5-hour delay, scratched acts on fest's last day
Monday, August 03, 2009
By JAMIE SCHUH
JOURNAL STAFF WRITER

The weather did its best to try and silence the All Points West Music and Arts Festival at Liberty State Park yesterday. But the third and final day of the rock/pop extravaganza slogged ahead, albeit five hours off-schedule, resulting in the cancellation of four acts, including the two from New Jersey.

Gates to the festival were supposed to open at noon. But it wasn't until around 5 p.m. that concert-goers were allowed access to the rain-drenched fields.

But late was better than never, especially for some who had traveled for hours to come to Jersey City to see their favorite band.

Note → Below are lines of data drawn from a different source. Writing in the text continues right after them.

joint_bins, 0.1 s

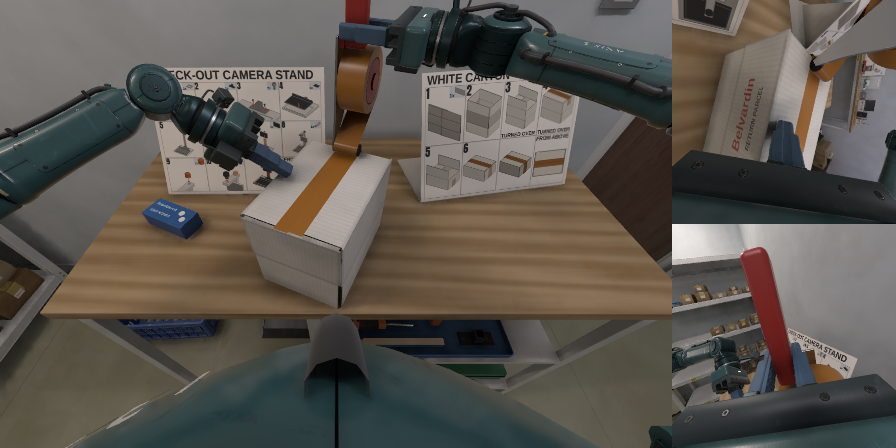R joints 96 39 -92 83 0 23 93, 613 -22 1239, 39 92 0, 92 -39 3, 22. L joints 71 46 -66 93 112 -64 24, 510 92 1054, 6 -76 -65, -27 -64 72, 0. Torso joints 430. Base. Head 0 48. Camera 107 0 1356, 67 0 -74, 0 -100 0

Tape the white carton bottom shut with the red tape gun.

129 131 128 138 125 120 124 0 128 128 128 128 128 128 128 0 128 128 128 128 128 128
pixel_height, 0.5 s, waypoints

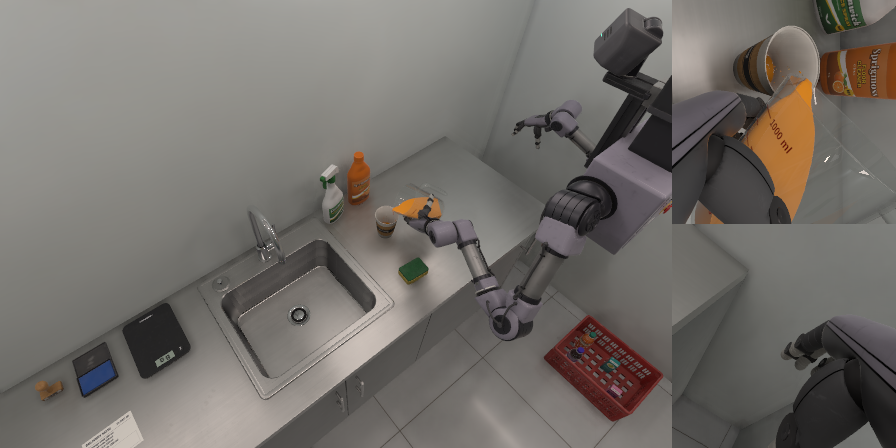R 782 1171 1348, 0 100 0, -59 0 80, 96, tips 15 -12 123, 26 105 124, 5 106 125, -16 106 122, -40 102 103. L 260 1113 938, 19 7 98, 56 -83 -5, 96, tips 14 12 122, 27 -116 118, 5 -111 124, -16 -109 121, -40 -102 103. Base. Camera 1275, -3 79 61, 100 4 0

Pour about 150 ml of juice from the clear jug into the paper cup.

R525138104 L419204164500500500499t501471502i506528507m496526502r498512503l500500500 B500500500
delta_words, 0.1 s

Marisa Loya, 19, made the trek up from central Florida to see MGMT. "I would have stood there all day to see them. They don't play the South very often, so it's big," she said.

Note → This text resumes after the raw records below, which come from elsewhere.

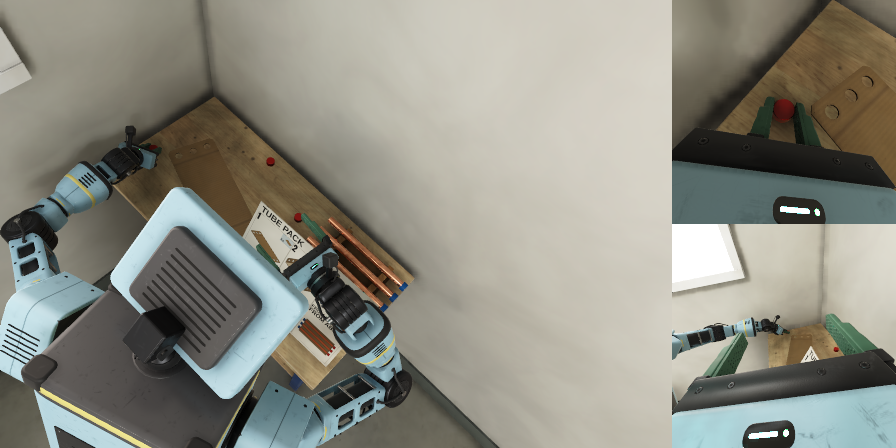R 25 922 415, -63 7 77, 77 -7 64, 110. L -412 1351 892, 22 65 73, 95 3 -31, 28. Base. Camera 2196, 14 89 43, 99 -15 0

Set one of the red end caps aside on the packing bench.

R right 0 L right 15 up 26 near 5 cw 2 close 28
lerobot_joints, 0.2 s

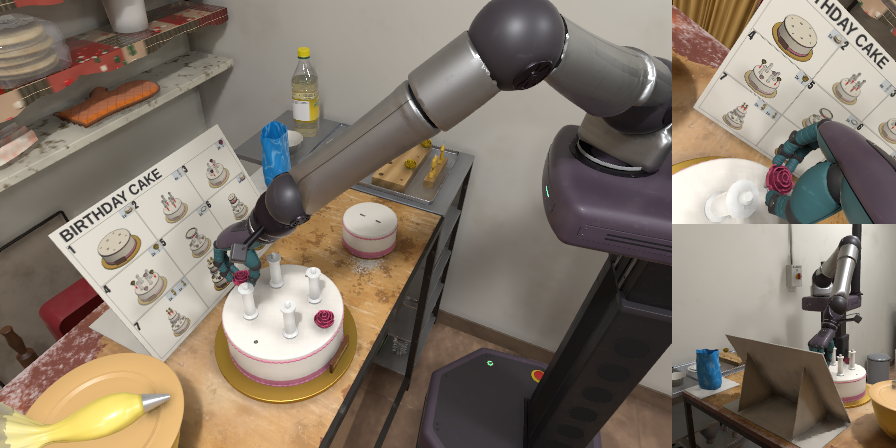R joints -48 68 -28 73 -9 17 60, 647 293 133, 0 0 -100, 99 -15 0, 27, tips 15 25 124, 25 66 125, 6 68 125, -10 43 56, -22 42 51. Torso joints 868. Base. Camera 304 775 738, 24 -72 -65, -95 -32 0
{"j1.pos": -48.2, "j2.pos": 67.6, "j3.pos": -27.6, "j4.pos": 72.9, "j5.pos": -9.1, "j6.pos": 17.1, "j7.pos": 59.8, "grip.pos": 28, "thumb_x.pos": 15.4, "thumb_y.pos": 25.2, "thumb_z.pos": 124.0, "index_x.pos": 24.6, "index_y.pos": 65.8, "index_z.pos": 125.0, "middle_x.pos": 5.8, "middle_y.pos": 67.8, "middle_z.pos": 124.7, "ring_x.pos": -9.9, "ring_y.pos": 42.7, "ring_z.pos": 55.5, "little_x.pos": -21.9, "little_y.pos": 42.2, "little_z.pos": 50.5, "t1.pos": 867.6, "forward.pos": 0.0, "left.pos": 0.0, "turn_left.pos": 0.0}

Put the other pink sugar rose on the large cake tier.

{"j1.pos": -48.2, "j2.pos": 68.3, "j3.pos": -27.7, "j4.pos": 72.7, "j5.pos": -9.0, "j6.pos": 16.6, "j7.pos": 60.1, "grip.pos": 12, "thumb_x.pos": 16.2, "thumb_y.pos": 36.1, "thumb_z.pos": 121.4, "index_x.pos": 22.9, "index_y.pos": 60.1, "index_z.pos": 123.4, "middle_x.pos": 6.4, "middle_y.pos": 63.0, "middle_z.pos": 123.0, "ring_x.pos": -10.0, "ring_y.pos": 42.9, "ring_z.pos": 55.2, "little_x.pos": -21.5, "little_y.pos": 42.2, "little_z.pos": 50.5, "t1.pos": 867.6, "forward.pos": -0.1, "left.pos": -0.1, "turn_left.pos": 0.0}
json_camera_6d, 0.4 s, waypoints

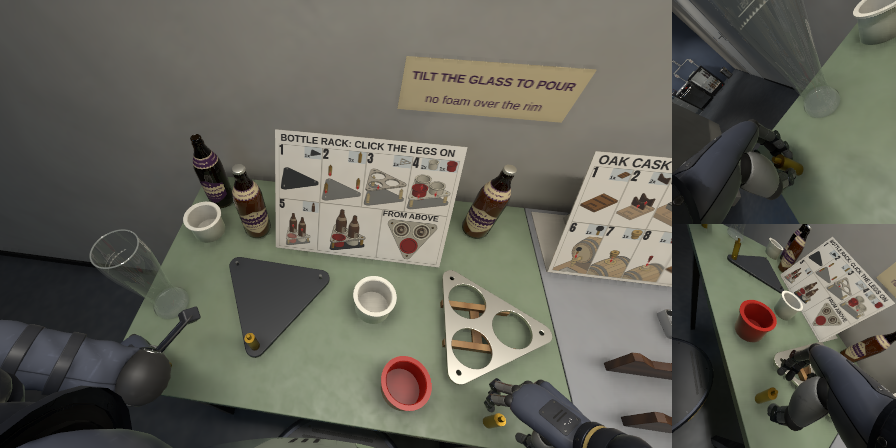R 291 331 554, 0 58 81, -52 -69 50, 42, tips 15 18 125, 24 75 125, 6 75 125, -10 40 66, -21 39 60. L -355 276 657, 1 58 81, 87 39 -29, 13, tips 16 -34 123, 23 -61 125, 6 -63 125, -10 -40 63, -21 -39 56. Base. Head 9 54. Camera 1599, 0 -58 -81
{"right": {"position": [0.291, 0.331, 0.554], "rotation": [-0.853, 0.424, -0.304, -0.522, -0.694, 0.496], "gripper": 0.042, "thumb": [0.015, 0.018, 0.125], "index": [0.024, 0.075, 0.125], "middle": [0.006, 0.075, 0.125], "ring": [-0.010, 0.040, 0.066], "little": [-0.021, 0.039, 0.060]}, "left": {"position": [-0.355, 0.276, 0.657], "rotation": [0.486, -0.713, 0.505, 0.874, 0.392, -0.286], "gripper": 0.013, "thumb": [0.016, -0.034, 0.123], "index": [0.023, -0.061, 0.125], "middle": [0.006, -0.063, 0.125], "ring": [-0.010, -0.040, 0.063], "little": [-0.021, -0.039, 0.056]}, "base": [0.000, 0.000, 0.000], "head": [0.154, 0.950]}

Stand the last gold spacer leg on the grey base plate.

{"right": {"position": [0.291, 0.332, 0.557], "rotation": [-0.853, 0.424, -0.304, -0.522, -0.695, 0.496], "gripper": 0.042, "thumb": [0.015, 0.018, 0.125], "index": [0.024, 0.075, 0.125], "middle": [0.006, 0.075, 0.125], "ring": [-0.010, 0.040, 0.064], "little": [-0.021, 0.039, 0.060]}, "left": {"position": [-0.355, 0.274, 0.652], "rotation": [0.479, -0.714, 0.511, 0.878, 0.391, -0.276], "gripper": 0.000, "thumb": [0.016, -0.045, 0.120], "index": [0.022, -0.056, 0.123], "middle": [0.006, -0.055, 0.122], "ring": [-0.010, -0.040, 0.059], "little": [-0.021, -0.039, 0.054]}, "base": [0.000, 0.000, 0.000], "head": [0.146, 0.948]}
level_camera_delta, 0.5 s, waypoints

Moira O'Sullivan, 17, from Connecticut, said the late start cramped her hotel plans a bit. "It was rough, because I had to check out of the hotel this morning, and had nowhere to go," said O'Sullivan, also a big fan of the indie band MGMT.

To make up for lost time, once ticket holders were allowed in, bands that were scheduled to play earlier - including the only two bands from New Jersey, Steel Train and The Gaslight Anthem - were simply bumped from the schedule.

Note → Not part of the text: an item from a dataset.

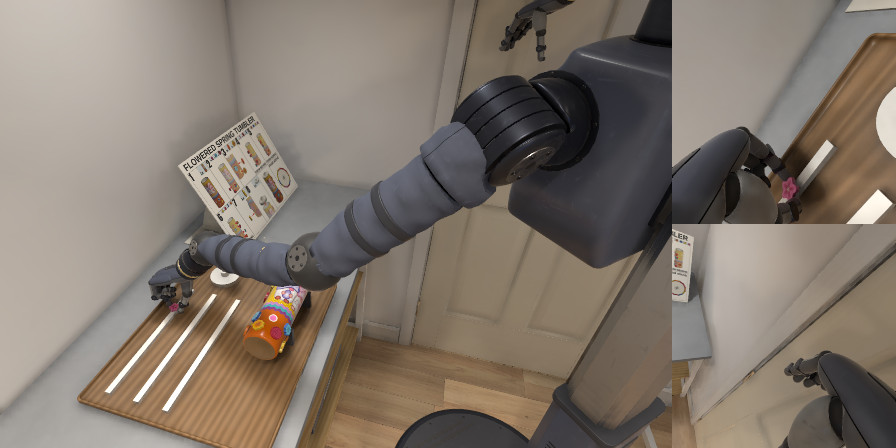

Once inside, frowns turned upside-down, and soon music fans were dancing and singing along with their favorite acts. During Akron/Family's set they even blew bubbles.

"Considering the weather, everyone seems to be enjoying themselves," said Elizabeth Miller, 22, of Sea Girt.

Scottish ambient band, Mogwai, took the stage as the sun began its slow descent. Between songs, lead singer Stuart Braithwaite asked the crowd, "Are you glad the rain stopped?"

After cheers in the affirmative, he replied, "So are we."

Brooklyn-based art-rockers MGMT and French house music DJ Etienne de Crécy had the crowd hopping and prancing on the soggy fields.

But no group raised the temperature of the crowd more than Coldplay, the night's headliner.

Performing songs from their latest album "Viva la Vida or Death and All His Friends," along with the older hits that brought them fame, Coldplay wowed the crowd.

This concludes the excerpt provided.